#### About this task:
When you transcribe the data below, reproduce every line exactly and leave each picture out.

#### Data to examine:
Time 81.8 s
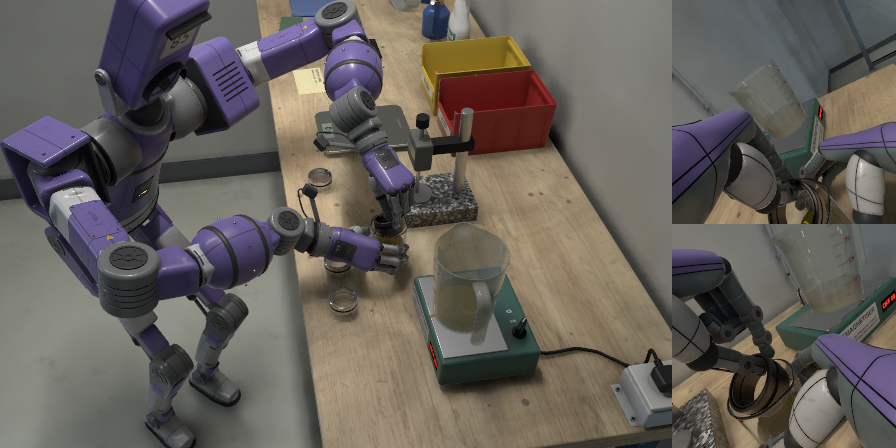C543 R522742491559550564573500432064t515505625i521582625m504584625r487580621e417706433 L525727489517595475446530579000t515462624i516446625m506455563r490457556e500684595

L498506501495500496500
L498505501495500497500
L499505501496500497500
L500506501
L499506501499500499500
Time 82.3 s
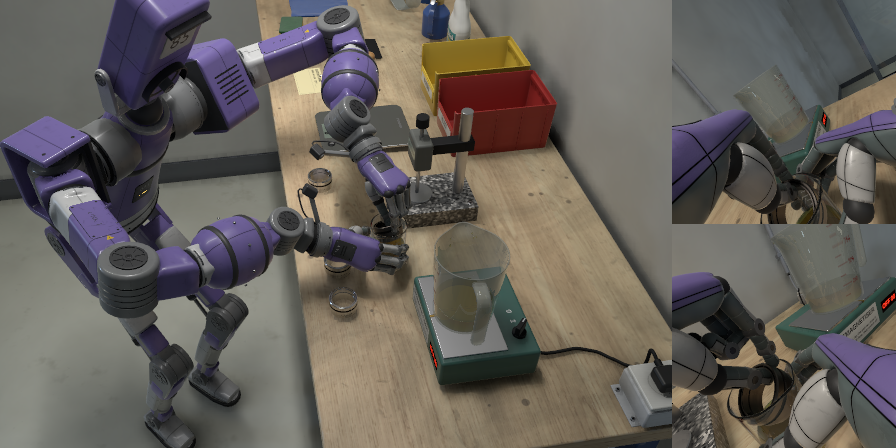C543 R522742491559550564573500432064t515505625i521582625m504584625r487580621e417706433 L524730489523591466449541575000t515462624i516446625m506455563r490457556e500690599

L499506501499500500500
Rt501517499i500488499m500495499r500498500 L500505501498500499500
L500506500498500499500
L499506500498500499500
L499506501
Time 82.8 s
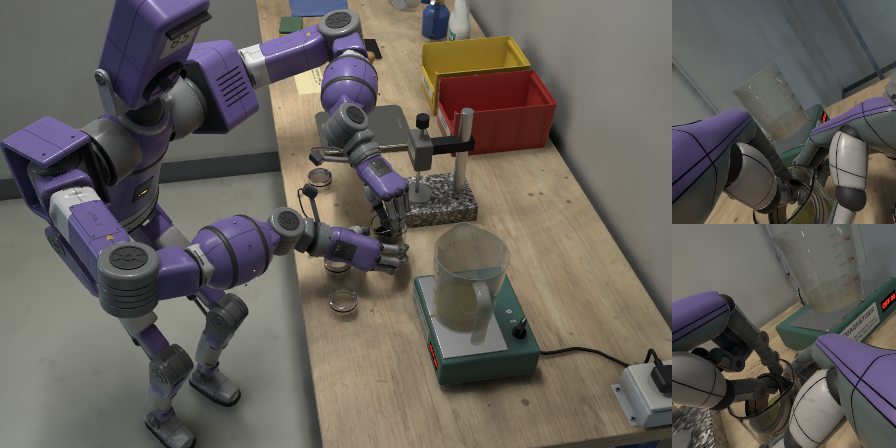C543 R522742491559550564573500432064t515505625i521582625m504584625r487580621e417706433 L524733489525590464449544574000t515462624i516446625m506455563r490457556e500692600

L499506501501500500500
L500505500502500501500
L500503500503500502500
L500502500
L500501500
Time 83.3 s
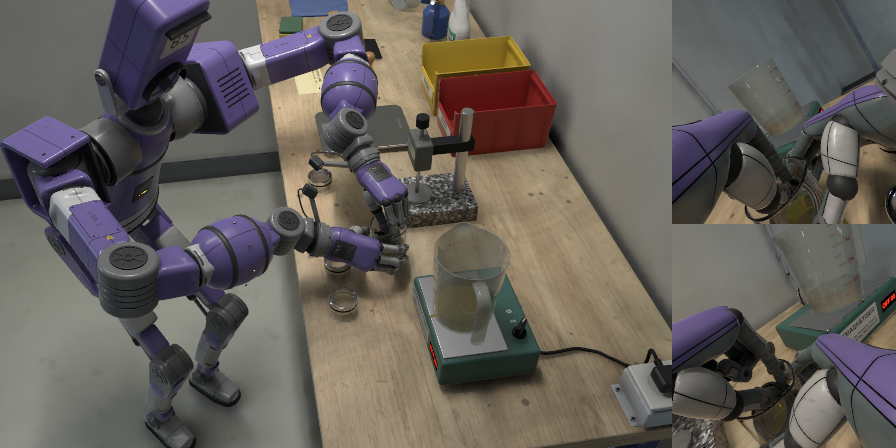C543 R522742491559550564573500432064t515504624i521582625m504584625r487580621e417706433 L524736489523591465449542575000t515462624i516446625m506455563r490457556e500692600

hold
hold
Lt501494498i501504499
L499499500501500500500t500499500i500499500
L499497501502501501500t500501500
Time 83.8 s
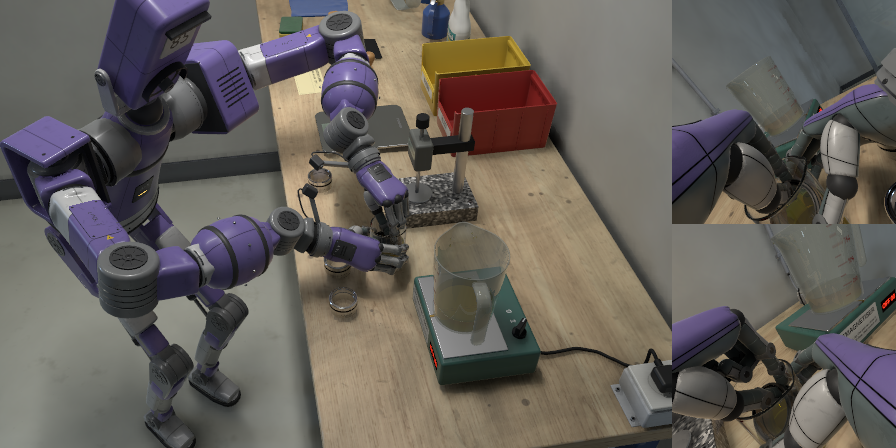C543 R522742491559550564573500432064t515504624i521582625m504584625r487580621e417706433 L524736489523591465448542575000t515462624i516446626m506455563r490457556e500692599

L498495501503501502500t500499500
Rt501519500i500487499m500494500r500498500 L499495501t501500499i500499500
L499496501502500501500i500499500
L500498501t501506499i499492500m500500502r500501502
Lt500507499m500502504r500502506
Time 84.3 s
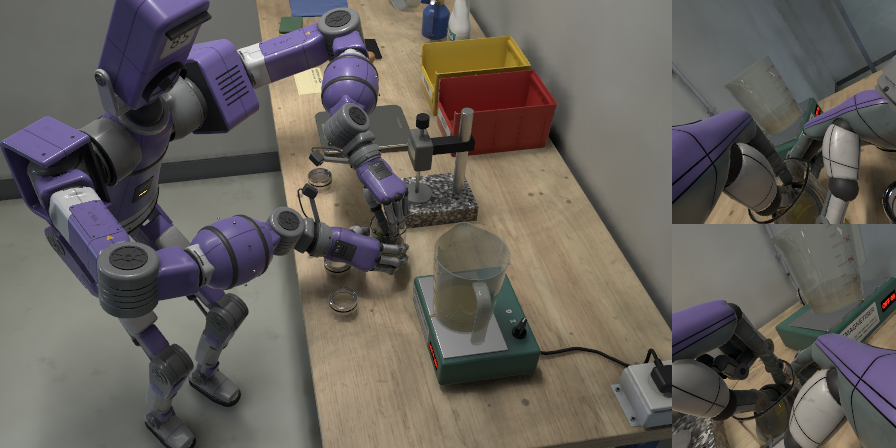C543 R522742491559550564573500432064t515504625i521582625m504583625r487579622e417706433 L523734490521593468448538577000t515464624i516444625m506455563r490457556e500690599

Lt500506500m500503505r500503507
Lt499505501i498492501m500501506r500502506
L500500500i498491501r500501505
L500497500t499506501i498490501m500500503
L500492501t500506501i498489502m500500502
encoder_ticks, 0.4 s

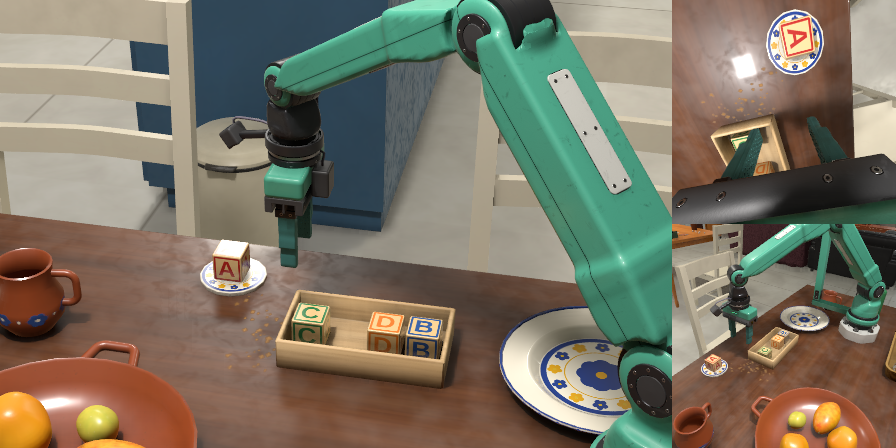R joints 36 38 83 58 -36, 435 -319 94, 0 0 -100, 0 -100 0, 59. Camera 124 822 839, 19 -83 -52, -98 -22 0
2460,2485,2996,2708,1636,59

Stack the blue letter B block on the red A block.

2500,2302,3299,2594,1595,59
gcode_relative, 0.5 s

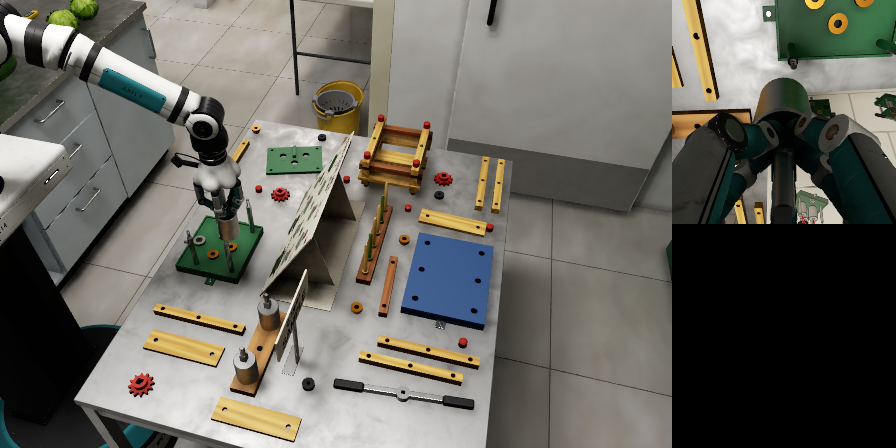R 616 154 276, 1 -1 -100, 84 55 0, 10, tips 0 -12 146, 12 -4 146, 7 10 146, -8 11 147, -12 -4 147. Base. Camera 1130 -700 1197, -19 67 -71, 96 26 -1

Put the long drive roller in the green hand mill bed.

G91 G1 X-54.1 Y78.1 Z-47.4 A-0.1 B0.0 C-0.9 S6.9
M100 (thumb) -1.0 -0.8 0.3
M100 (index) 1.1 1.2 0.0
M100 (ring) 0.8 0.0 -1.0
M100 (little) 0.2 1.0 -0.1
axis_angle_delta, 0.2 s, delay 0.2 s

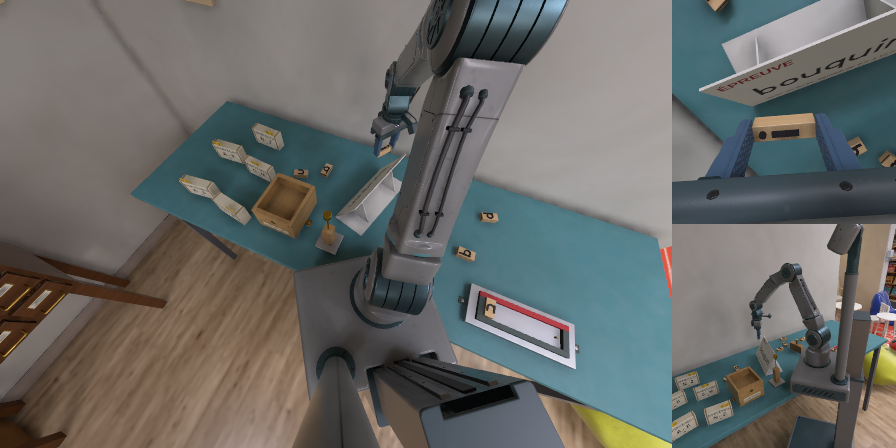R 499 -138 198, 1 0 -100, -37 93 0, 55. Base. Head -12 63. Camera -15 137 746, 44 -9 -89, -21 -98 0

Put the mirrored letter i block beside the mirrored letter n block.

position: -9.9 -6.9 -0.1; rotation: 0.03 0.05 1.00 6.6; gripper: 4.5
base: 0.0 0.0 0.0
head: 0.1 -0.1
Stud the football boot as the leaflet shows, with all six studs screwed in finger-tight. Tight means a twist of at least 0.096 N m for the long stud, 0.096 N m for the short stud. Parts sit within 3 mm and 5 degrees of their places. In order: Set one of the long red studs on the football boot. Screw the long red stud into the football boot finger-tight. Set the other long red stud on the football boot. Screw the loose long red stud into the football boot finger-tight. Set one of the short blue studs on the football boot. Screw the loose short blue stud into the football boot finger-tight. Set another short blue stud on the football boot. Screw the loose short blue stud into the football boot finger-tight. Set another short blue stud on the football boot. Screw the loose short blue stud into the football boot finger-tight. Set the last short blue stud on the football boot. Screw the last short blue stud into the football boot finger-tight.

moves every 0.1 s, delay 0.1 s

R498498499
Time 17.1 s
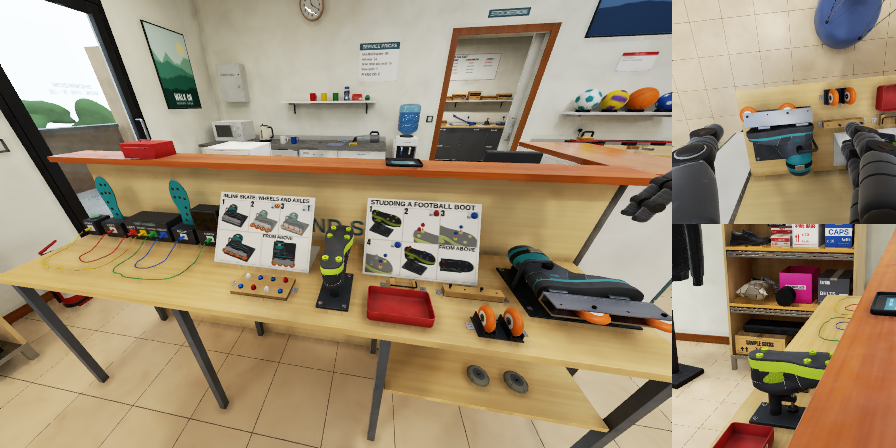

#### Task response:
Time 81.8 s
C543 R522742491559550564573500432064t515505625i521582625m504584625r487580621e417706433 L525727489517595475446530579000t515462624i516446625m506455563r490457556e500684595

L498506501495500496500
L498505501495500497500
L499505501496500497500
L500506501
L499506501499500499500
Time 82.3 s
C543 R522742491559550564573500432064t515505625i521582625m504584625r487580621e417706433 L524730489523591466449541575000t515462624i516446625m506455563r490457556e500690599

L499506501499500500500
Rt501517499i500488499m500495499r500498500 L500505501498500499500
L500506500498500499500
L499506500498500499500
L499506501
Time 82.8 s
C543 R522742491559550564573500432064t515505625i521582625m504584625r487580621e417706433 L524733489525590464449544574000t515462624i516446625m506455563r490457556e500692600

L499506501501500500500
L500505500502500501500
L500503500503500502500
L500502500
L500501500
Time 83.3 s
C543 R522742491559550564573500432064t515504624i521582625m504584625r487580621e417706433 L524736489523591465449542575000t515462624i516446625m506455563r490457556e500692600

hold
hold
Lt501494498i501504499
L499499500501500500500t500499500i500499500
L499497501502501501500t500501500
Time 83.8 s
C543 R522742491559550564573500432064t515504624i521582625m504584625r487580621e417706433 L524736489523591465448542575000t515462624i516446626m506455563r490457556e500692599

L498495501503501502500t500499500
Rt501519500i500487499m500494500r500498500 L499495501t501500499i500499500
L499496501502500501500i500499500
L500498501t501506499i499492500m500500502r500501502
Lt500507499m500502504r500502506
Time 84.3 s
C543 R522742491559550564573500432064t515504625i521582625m504583625r487579622e417706433 L523734490521593468448538577000t515464624i516444625m506455563r490457556e500690599

Lt500506500m500503505r500503507
Lt499505501i498492501m500501506r500502506
L500500500i498491501r500501505
L500497500t499506501i498490501m500500503
L500492501t500506501i498489502m500500502
encoder_ticks, 0.4 s

R joints 36 38 83 58 -36, 435 -319 94, 0 0 -100, 0 -100 0, 59. Camera 124 822 839, 19 -83 -52, -98 -22 0
2460,2485,2996,2708,1636,59

Stack the blue letter B block on the red A block.

2500,2302,3299,2594,1595,59
gcode_relative, 0.5 s

R 616 154 276, 1 -1 -100, 84 55 0, 10, tips 0 -12 146, 12 -4 146, 7 10 146, -8 11 147, -12 -4 147. Base. Camera 1130 -700 1197, -19 67 -71, 96 26 -1

Put the long drive roller in the green hand mill bed.

G91 G1 X-54.1 Y78.1 Z-47.4 A-0.1 B0.0 C-0.9 S6.9
M100 (thumb) -1.0 -0.8 0.3
M100 (index) 1.1 1.2 0.0
M100 (ring) 0.8 0.0 -1.0
M100 (little) 0.2 1.0 -0.1
axis_angle_delta, 0.2 s, delay 0.2 s

R 499 -138 198, 1 0 -100, -37 93 0, 55. Base. Head -12 63. Camera -15 137 746, 44 -9 -89, -21 -98 0

Put the mirrored letter i block beside the mirrored letter n block.

position: -9.9 -6.9 -0.1; rotation: 0.03 0.05 1.00 6.6; gripper: 4.5
base: 0.0 0.0 0.0
head: 0.1 -0.1
Stud the football boot as the leaflet shows, with all six studs screwed in finger-tight. Tight means a twist of at least 0.096 N m for the long stud, 0.096 N m for the short stud. Parts sit within 3 mm and 5 degrees of their places. In order: Set one of the long red studs on the football boot. Screw the long red stud into the football boot finger-tight. Set the other long red stud on the football boot. Screw the loose long red stud into the football boot finger-tight. Set one of the short blue studs on the football boot. Screw the loose short blue stud into the football boot finger-tight. Set another short blue stud on the football boot. Screw the loose short blue stud into the football boot finger-tight. Set another short blue stud on the football boot. Screw the loose short blue stud into the football boot finger-tight. Set the last short blue stud on the football boot. Screw the last short blue stud into the football boot finger-tight.

moves every 0.1 s, delay 0.1 s

R498498499
Time 17.1 s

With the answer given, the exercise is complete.